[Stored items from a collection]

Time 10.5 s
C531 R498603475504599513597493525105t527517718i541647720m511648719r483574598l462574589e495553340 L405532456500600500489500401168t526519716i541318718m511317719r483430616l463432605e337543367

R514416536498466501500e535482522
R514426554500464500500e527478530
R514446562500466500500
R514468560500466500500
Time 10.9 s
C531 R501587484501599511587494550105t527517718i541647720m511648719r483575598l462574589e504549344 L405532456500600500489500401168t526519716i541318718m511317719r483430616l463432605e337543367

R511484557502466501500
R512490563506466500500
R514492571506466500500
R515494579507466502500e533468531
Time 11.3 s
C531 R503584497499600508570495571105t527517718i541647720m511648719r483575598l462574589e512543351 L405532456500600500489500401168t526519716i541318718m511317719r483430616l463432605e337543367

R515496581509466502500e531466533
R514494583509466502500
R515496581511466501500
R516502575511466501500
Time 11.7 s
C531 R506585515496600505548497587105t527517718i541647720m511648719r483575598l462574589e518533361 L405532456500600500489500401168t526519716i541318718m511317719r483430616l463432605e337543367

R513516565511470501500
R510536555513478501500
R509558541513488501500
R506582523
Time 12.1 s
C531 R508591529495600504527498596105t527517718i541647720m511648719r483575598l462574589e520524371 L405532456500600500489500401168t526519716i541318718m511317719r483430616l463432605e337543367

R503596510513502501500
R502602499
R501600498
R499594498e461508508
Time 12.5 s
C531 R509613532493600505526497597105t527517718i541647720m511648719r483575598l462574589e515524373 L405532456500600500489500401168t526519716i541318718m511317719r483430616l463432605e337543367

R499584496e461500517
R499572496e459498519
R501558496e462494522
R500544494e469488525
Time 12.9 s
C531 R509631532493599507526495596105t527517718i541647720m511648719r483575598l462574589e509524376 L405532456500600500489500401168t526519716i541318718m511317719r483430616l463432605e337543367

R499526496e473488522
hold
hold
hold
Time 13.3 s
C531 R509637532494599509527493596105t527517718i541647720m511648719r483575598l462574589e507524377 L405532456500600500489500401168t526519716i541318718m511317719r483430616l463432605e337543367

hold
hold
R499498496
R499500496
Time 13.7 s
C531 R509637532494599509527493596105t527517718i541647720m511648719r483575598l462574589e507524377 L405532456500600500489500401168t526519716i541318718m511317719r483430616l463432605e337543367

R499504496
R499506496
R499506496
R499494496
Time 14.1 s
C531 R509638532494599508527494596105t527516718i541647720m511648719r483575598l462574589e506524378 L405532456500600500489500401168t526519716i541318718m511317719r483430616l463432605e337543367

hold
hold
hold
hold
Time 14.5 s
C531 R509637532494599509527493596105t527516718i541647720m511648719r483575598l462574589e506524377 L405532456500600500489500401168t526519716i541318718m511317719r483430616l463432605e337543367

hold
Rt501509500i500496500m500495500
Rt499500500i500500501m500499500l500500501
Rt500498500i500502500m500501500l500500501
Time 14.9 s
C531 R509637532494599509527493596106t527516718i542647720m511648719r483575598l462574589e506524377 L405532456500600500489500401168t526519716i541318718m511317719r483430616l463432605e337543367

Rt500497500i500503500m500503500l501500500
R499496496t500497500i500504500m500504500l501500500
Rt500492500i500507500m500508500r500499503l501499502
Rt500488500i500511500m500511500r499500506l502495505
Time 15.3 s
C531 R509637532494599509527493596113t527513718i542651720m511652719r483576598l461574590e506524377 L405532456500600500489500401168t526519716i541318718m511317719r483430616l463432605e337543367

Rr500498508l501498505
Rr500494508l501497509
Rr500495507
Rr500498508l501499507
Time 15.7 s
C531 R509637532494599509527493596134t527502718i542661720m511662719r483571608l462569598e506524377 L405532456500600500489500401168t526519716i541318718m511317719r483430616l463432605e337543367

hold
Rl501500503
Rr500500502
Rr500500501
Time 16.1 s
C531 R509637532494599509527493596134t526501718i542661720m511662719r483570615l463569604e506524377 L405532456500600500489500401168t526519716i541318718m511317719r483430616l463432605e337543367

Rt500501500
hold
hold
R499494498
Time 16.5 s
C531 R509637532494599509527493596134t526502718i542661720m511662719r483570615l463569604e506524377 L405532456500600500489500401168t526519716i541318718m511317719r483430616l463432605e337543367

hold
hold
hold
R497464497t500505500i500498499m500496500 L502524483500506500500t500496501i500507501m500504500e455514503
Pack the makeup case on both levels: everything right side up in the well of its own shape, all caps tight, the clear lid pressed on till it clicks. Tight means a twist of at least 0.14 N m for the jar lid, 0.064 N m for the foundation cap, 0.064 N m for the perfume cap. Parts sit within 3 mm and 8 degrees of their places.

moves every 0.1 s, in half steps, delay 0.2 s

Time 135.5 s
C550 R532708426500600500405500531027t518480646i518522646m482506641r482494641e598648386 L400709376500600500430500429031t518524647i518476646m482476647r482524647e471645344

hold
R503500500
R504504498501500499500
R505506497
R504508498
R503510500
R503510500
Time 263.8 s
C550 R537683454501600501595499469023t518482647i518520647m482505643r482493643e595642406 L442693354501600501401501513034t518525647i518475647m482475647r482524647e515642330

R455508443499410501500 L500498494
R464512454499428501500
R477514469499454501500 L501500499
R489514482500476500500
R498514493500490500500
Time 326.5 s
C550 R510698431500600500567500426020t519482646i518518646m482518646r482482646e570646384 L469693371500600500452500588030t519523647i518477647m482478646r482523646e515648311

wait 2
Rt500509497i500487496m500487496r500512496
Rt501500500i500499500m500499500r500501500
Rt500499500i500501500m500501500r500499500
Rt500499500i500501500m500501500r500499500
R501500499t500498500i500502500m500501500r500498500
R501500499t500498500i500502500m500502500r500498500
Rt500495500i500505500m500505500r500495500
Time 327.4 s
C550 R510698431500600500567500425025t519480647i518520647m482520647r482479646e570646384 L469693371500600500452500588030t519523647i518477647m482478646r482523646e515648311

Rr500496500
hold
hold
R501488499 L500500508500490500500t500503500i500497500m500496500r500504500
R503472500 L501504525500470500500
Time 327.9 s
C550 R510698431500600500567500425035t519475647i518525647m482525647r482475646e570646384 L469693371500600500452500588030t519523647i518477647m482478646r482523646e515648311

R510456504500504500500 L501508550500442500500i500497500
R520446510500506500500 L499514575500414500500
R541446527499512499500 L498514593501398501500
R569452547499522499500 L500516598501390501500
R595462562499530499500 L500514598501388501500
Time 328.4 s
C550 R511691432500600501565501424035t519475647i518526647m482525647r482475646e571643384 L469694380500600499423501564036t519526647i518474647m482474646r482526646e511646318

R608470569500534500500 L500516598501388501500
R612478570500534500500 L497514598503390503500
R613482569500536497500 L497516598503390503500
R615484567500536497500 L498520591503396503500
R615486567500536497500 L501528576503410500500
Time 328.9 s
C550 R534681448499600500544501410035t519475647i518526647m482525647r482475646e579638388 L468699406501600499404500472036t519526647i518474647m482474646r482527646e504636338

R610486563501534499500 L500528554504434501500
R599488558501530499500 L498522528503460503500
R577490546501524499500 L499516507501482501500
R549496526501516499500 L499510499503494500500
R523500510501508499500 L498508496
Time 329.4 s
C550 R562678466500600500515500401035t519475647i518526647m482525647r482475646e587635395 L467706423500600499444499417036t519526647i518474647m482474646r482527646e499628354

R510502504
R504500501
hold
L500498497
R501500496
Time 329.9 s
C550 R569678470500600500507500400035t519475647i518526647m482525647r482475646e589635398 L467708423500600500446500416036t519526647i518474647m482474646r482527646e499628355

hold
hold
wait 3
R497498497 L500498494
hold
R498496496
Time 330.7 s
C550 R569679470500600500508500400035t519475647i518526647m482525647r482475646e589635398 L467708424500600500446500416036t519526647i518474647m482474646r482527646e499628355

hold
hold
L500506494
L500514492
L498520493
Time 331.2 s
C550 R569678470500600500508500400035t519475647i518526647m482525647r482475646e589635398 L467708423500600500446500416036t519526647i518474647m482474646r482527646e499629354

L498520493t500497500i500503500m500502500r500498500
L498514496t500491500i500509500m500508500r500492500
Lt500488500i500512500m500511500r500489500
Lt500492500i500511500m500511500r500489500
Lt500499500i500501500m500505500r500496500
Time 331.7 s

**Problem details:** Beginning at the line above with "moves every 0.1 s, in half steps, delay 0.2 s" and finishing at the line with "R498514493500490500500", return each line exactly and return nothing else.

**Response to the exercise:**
moves every 0.1 s, in half steps, delay 0.2 s

Time 135.5 s
C550 R532708426500600500405500531027t518480646i518522646m482506641r482494641e598648386 L400709376500600500430500429031t518524647i518476646m482476647r482524647e471645344

hold
R503500500
R504504498501500499500
R505506497
R504508498
R503510500
R503510500
Time 263.8 s
C550 R537683454501600501595499469023t518482647i518520647m482505643r482493643e595642406 L442693354501600501401501513034t518525647i518475647m482475647r482524647e515642330

R455508443499410501500 L500498494
R464512454499428501500
R477514469499454501500 L501500499
R489514482500476500500
R498514493500490500500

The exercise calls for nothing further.